Constable Comment: Insurance is often a very complex area of VAT and there is significant case law to consider and apply. This case is particularly interesting as, although not explicit, HMRC guidance implied that a supply meeting the conditions for insurance under Fuji case, is a VAT exempt supply of insurance, the Tribunal however ruled differently.
This case involved Hodge and Deery Limited (“Hodge”) and whether a supply of services in connection with the installation of flexible pre-formed burial vaults at a burial site, made to RED Landscapes, was VAT exempt. The vaulting system is installed in graveyards with unstable soil structures which can result in toxins from the decomposition of bodies escaping into the ground water, and in subsidence or an existing grave when another grave is dug in the adjacent plot.
UK VAT legislation exempts, “the making arrangements for or in connection with the disposal of the remains of the dead”.
Hodge contended that the installation of the flexible burial vaults should be treated as the advance digging of multiple graves, and it should not be regarded differently from the preparation of graves on demand. The sole purpose of the preparation of a grave is to dispose of the remains of the dead, therefore the supply should be VAT exempt.

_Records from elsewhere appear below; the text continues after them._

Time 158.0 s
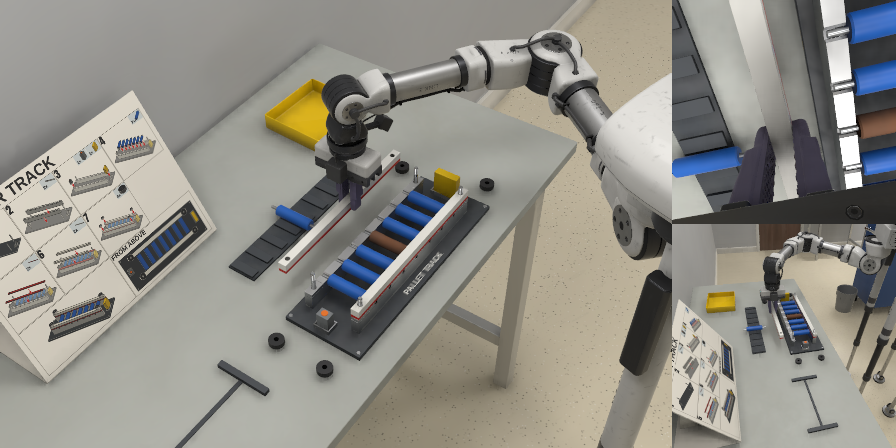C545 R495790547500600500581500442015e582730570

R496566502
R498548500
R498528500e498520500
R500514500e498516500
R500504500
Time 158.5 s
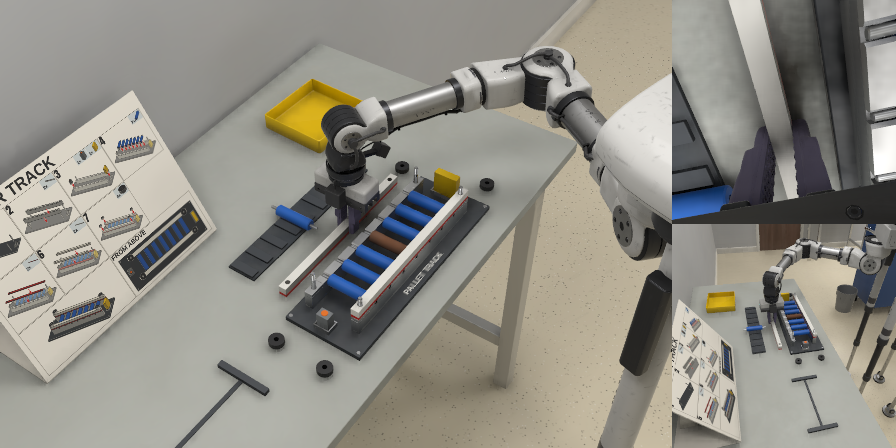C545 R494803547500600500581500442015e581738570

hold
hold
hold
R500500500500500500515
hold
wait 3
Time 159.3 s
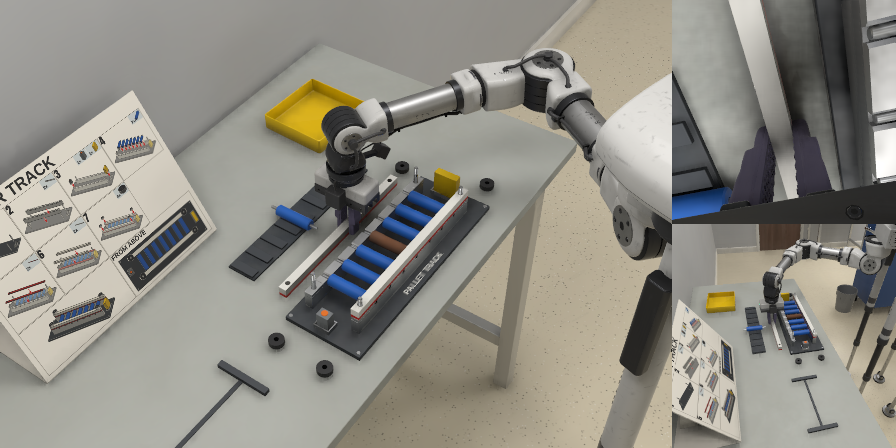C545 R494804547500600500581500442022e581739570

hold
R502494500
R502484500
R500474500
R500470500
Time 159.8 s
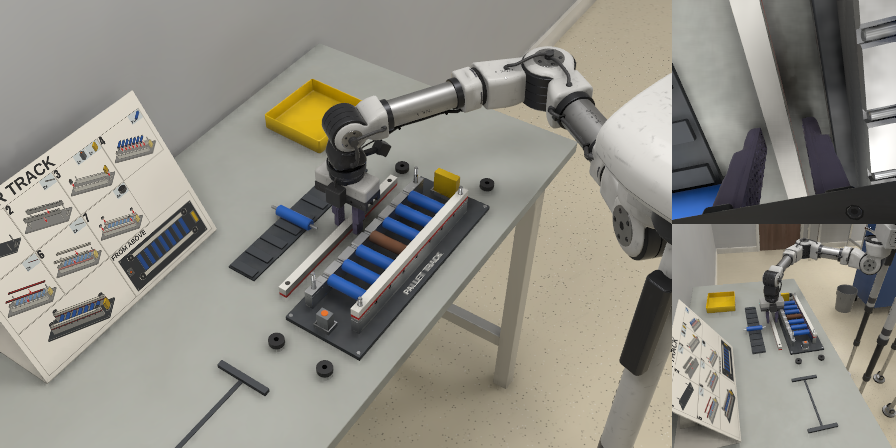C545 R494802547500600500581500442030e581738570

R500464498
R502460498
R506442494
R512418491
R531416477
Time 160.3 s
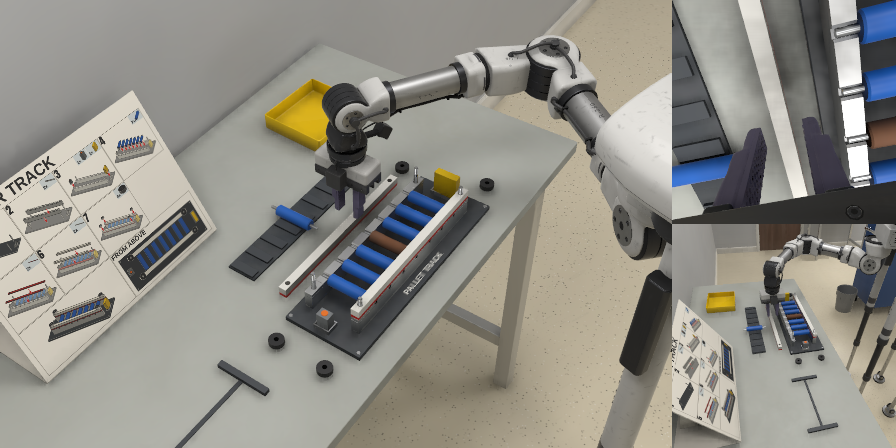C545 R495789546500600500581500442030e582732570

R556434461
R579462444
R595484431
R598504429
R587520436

HMRC rejected that the supplies fall within the VAT exemption because the making of arrangements for, or in connection with, the disposal of the remains of the dead, should only relate to supplies that are directly involved with the disposal of the remains of a dead person and application of exemption is limited to supplies directly made by the funeral director with care and custody of the deceased, it does not extend to subcontractors.
The Tribunal held supplies by Hodge resulted in the provision of many graves for the disposal of the remains of the dead. The result of the services satisfies the object of the exemption. The Tribunal concluded that it does not matter that the services are provided in advance, and nor does it matter that the services are not provided in connection with a specific funeral.
Constable Comment: Another interesting aspect of this case was that a new technology of pre-formed flexible vaults was used rather than brick retaining walls as mentioned in the legislation and guidance, which HMRC challenged. The Tribunal stated that the legislation must, in their opinion, be construed in a manner to enable new technology to be adopted to achieve the result expected by the legislation.
Please note that this newsletter is intended to provide a general overview of the subject. No liability is accepted for the opinions it contains or for any errors or omissions. Constable VAT cannot accept responsibility for loss incurred by any person, company or entity as a result of acting, or failing to act, on any material in this blog post. Specialist VAT advice should always be sought in relation to your particular circumstance.